Activation of Notch1 pathway in T-cell lymphomas in Vav1-P53CKO mice. (A) Dynamic expression of Notch1, downstream Hes1 and p21 in murine thymic subsets (2-way ANOVA, p=0.0024). (B) Comparison of Notch1 and Hes1 expression in the DN3 and DN4 subsets with T-cell lymphomas (numbered). (C) Distribution of Notch1 positivity of T-cell and other lymphomas (n=27 for T-cell lymphomas and 8 for other lymphomas); Expression of (D) Notch1 and (E) Hes1 by qPCR in T-cell (Notch1 positive) (n=8) and non-T-cell (Notch1 negative) (n=8) lymphomas. (F) Western Blotting for Intracellular Notch1 (NICD) from control thymi (n=3, first 3 samples from the left) and thymic lymphomas (n=5, right); Original blots presented in (G) Notch1 and CD3e positivity of a thymic lymphoma (H) Relative expression of miR-34a in control thymi (n=4) and T-cell lymphomas (n=7); sno202 was used as a reference gene (I) Expression of p21 in T-cell (n=8) and non T-cell lymphomas (n=8).
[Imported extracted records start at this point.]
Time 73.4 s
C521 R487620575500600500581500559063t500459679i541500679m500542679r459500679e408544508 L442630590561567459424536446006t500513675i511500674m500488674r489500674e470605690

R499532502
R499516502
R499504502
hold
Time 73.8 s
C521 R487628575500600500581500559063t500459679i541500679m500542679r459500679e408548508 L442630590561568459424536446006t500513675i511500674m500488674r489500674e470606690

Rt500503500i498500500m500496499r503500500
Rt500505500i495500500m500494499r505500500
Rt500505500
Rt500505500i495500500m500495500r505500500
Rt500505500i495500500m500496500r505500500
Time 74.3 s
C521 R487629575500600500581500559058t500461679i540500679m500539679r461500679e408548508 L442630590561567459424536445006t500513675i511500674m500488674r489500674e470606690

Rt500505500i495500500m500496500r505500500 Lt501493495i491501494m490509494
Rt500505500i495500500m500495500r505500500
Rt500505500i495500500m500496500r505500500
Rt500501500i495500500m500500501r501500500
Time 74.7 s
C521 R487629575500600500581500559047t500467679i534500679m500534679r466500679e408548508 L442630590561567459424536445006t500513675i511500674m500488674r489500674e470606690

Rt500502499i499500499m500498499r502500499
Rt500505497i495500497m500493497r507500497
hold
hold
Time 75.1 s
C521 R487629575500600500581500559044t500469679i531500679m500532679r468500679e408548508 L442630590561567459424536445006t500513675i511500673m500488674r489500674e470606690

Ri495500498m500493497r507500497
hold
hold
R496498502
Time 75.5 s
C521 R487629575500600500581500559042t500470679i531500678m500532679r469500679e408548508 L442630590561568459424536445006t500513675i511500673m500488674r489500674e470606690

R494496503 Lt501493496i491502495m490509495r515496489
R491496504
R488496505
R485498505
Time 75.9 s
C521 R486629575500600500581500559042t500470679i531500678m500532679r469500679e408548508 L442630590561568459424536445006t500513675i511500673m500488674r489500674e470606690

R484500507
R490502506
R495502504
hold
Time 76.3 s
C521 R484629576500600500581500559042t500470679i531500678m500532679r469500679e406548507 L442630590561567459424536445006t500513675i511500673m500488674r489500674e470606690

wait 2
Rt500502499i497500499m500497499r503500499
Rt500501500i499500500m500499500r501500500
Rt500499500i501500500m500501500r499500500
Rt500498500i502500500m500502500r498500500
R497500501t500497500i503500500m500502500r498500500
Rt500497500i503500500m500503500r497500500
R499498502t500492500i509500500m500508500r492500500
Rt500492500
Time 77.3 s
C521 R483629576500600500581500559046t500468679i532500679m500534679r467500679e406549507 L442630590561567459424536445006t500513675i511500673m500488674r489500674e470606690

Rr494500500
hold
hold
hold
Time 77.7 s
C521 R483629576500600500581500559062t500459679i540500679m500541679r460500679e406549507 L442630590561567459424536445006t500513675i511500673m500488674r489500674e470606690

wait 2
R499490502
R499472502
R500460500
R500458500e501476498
GAPDH and L32 were used as reference genes.

Figure 4

Characterization of CD19-P53CKO mice and lymphomas. (A) Survival curves of Vav1-P53CKO (n=45) and CD19-P53CKO (n=54) mice (Log-rank (Mantel-Cox) test, p<0.0001). (B) Spleen weights of different groups of mice (normal n=7; marginal zone expansion (MZE) n=6; marginal zone lymphoma (MZL) n=16; diffuse mixed lymphoma (DMix) n=21; diffuse large cell lymphoma (DLarge) n=4). Significantly higher weight seen in DMix and DLarge compared to other groups (One way ANOVA ***p <0.00001). (C) Distribution of lymphomas in the CD19-P53CKO mice (D) Quantification of Liver and (E) Kidney involvement (F) Age distribution of these lymphomas.

Figure 5

Histologic and flow cytometric characterization of CD19-P53-CKO lymphomas. (A–D) Histologic appearance of normal spleen (wild type mice) (A), marginal zone expansion (B), marginal zone lymphoma (C) and diffuse lymphoma (D) at 100X magnification; insets depicting the morphology of the lymphoma cells are shown at 1000X magnification.  Scale bars, 400 µm. The region between the dashed and dotted line contains the marginal zone, while the region within the dashed line constitutes the follicular zone.  Flow cytometric analysis shows CD19+ IgM+ lymphoma cells (E) which are negative for Notch2 (F). (G) Flow cytometric analysis of 12-week and 24-week WT and KO mice spleens showing significantly reduced marginal zone cell numbers.

Figure 6

Transcriptomic analysis of CD19-P53CKO lymphomas. (A–D) GSEA analysis of differentially expressed genes in CD19-P53CKO lymphomas shows an enrichment for PI3K, Rap1 and MAPK pathways (ES enrichment score; RLM ranked log metric). (E–H) Validation of PI3K and MAPK targets by qPCR in lymphomas (n=13) and controls (n=8). Controls included sorted marginal zone cells from 12-week-old WT or CD19-P53CKO mice.